Harry Potter and the Philosopher’s Stone by J.K. Rowling.
Every once in a while I run across someone who has never read the Harry Potter series. I’m slightly surprised every time it happens, but I’m sure there are other series out there I haven’t tried yet that others would have the same reaction to.
This series is a smart introduction to modern fantasy for a few different reasons: it has a large fanbase; the movies were well done; the story telling only gets stronger as the series continues. It’s also aged well and is something I expect people to continue to read for generations to come because of that.
The Phantom Tollbooth by Norton Juster.
I have one word for you: puns. This story is brimming with them, and it only makes the Kingdom of Wisdom even more amusing than it would have been otherwise. I also enjoyed the messages embedded in this one about the importance of education and the wonders you can discover if you explore the world around us with curiosity.
The fantasy genre can be quite good at exploring messages like these without feeling preachy or pushing the main plot off topic. The Phantom Tollbooth did a fantastic job of showing the readers the importance of these things without skimping on the development of the plot.
The Golden Compass by Phillip Pullman.
Disclaimer: I haven’t read the other two books in this trilogy yet. My recommendation only extends to The Golden Compass at this point.
This is the heaviest and most complex book recommendation for today’s post. I almost deleted it and replaced it with something else, but I eventually decided that it should stay. Complexity isn’t a bad thing, and neither are stories that are darker than what is typical for the age range or genre they were written for.
How do you know what is real? What do you do when your experiences of the world don’t match the orthodox explanations for how things work? When should – and shouldn’t – we trust authority figures simply because they’re authority figures?
These are hard questions for adults to answer, and they’re even tougher for kids to comprehend. I enjoyed seeing how Lyra tried to figure out what the truth really was regardless of who wanted to stop her.
Watership Down by Richard Adams.
Watership Down was something I discovered shortly after I developed my love of rabbits.
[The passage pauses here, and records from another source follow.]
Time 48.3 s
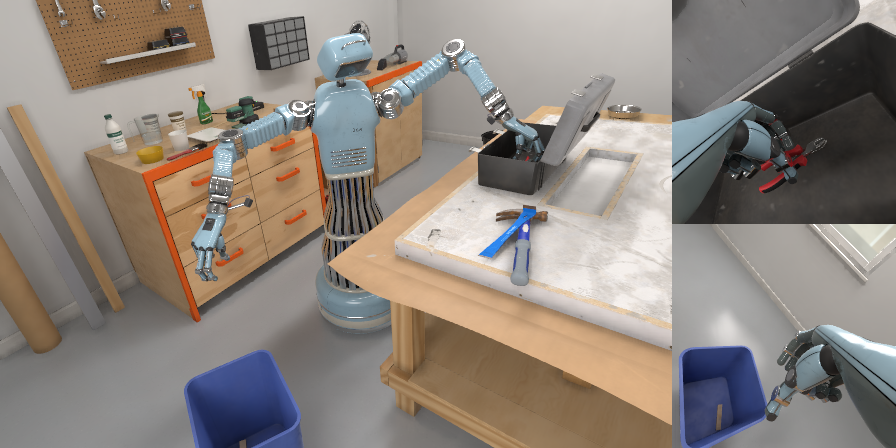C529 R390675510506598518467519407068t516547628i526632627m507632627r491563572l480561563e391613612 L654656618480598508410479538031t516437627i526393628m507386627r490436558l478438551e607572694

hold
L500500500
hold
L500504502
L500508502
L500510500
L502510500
The idea of reading an entire story about a fluffle* of rabbits who were searching for a new home was quite appealing, and I only enjoyed it more once I realized just how unique each rabbit was and how much they all mattered to the plot as well as to their urgent need to find a safe place to call home.
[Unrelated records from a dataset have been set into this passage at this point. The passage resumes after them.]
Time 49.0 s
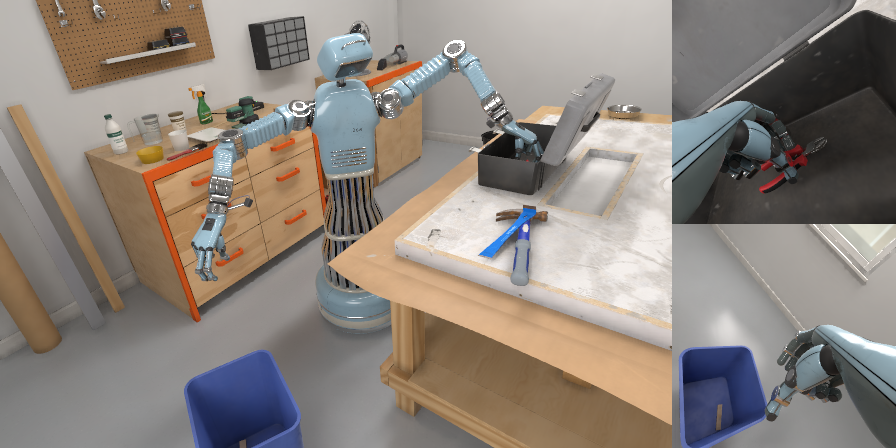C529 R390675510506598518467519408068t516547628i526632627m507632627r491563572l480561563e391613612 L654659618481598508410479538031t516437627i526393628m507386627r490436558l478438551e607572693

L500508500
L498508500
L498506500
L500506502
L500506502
*No, I am not being cutesy here. This is the technical term for a group of rabbits, and I love it.
A Christmas Carol by Charles Dickens.
Not only is this a classic Christmas story, it’s a magical glimpse into what fantasy can look like if its set in an urban society that barely seems aware of its existence at all. Out of all of the different types of fantasy out there, this one is my favourite. It’s exciting to find the subtle hints that a fantasy realm has influenced an otherwise completely ordinary society.
Having such an ordinary setting also made Scrooge’s encounters with the Ghosts of Christmas Past, Present, and Future even more poignant than they would normally be. Who would have guessed that such a wealthy, greedy, and powerful man was being quietly watched by beings who desperately wanted him to change his tune before it was too late?
The Stand by Stephen King.
Will the world end with a bang or a whimper? This novel was so long that I only managed to read through the whole thing once. All of those extra pages and scenes were used to to create a frightening world in which 99.4% of the human population died from an unforgiving virus that had been accidentally released into the general human population.
The survivors were gradually separated into two distinct groups, one lead by a devil figure and the other lead by a woman who is fighting on the side of good. That’s when the plot became a must-read for me. This is such a classic trope in the fantasy genre, and it was explored fully in The Stand.
How about you? What fantasy books would you recommend to new readers of this genre?